Planning Backwards to Jump Students Forward (Part 1)

By leveraging Backward Lesson Design, teachers focus on student learning through a process of determining desired outcomes first.  Then, teachers create the assessment strategies and, finally, the instructional or learning activities.  

During the summer, teachers are already thinking about next school year.  Those thought often center on lesson and unit planning to engage students to maximize outcomes while minimizing distractions.  Typical questions that teachers ask include: how do we create meaningful lessons?  How can we tie them in to an overall understanding of content core concepts? How does instruction and student learning connect to assessment?  Where do I start?  To answer those questions, this blog will introduce you to a planning protocol.

This lesson planning protocol is a process that focuses on student learning and successfully integrates curriculum, instruction, and assessment within a lesson or unit of study.​ The main distinction with it is, of course, planning backwards: final outcomes are first determined, then assessment strategies, and finally instruction and learning activities.

Planning backwards enhances meaningful understanding and transfer of learning, engages students, and creates connections between big ideas​. This in turn allows students to be more engaged with content and creates the opportunity for deeper understanding of lesson ideas.​Backward Lesson Design consists of three stages which we will discuss across two different blog posts:
1.  Identifying Desired Results
2.  Setting an Assessment Plan
3.  Designing Learning Activities

Identifying Desired Results
Before any instruction can be planned, we first need to identify the desired results of instruction. This is where the bulk of the heavy lifting is going to be, and it involves answering three questions:

  • What are your subject’s core concepts?
  • What are the big ideas for the lessons?
  • How can we make this relevant to students?

Core Concepts:
 this is the heart of your content and serves a bigger and higher purpose. They are transferable to other topics, connect facts and skills, and encompass ideas such as justice, patterns, cycles, conflict, culture, environment, and communication. These anchoring concepts often require a lot of unpacking, but they are the ideas that we want students to remember in 5, 10, and 15 years. They are most often the answer to the question: when am I ever going to use this in my everyday life? Some examples of core concepts in different subjects:

  • Math: creating order​, recognizing patterns and relationships, systems and subsystems
  • English: identities, experiences, communication
  • History: responsible citizenship​, justice, society, change
  • Science: scientific process, structure and function, cause and effect, organization 

Big Ideas
: in essence, this component answers the question “how do we transfer the core concepts to a standard and a lesson?” We find the big idea. Big ideas are the environment in a lesson that captures the essence of a core concept. Standards will often have action verbs that guide us to what the students should be doing and how to create situations for students to explore these big ideas and concepts.

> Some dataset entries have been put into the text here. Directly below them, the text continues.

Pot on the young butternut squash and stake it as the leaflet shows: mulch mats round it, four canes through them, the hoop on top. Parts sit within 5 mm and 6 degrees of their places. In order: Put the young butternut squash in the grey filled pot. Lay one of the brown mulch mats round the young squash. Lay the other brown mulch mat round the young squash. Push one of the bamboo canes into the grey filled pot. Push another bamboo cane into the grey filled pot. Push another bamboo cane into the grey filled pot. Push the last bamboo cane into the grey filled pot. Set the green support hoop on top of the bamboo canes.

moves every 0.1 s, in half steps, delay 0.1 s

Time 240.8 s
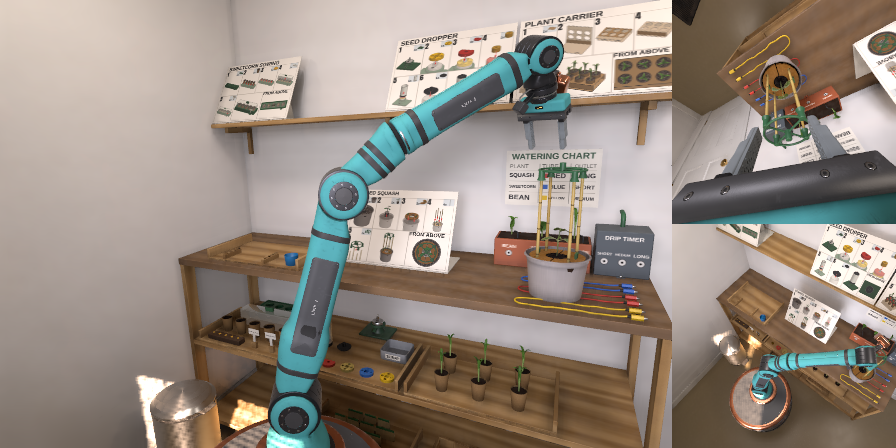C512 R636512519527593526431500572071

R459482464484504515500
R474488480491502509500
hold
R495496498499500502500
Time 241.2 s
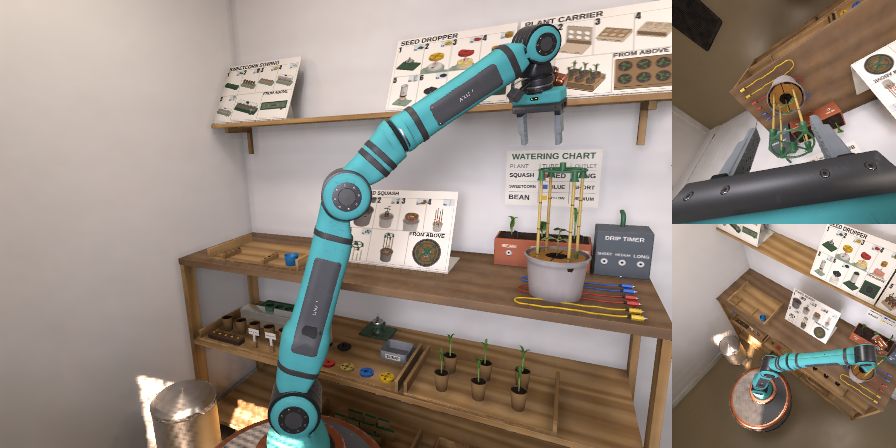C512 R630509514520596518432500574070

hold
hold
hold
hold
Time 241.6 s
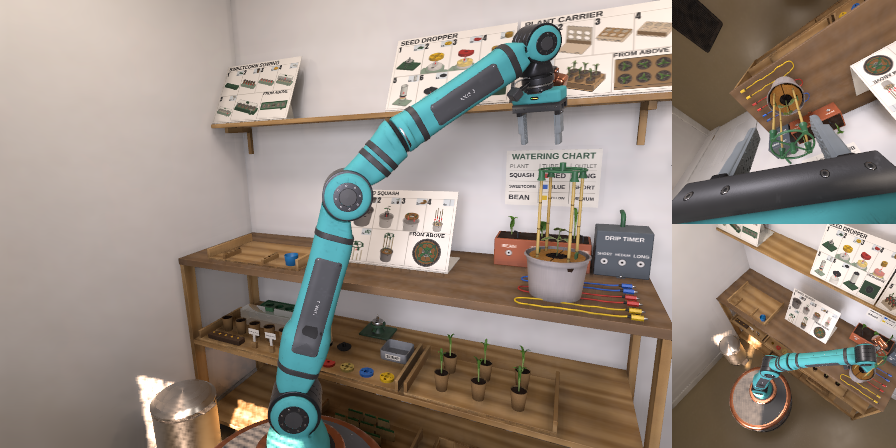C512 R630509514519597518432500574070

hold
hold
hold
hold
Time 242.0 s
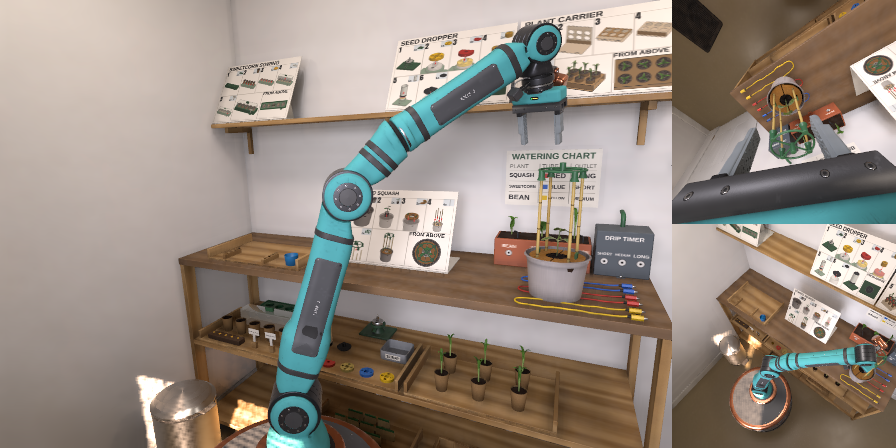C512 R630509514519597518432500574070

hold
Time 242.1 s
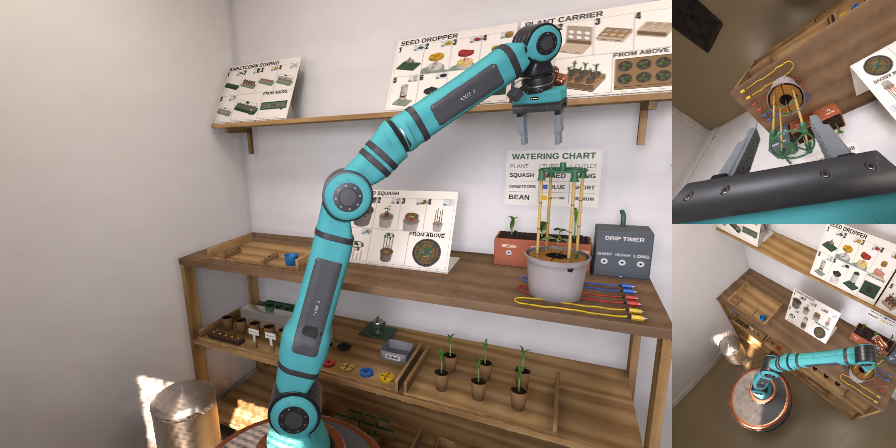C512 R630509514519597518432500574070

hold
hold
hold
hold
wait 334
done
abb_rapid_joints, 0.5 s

Part of a big idea is capturing the knowledge and skills that students should master at the appropriate rigor (DOK level).

  • Knowledge: I want students to understand that…. .
  • Skills: I want students to be able to…

:  now comes the fun part. How can we make knowledge and skills relevant to students?

Tell a story!

Starting off with an engaging hook or idea in the class, or a real-world scenario that students have to answer is the best way to accomplish this. A hook can be a real-world application, question, or problem that addresses the standard. These ideas will grab students’ attention, engage their curiosity, and make them think, motivating them to come back to this idea because it’s a real-life problem. 

The best part is that they’ll have to work to ask, explore, and answer this one big guiding question, with the entire lesson or unit set up to support that. This paves the way to a more cohesive understanding of the subject as a whole.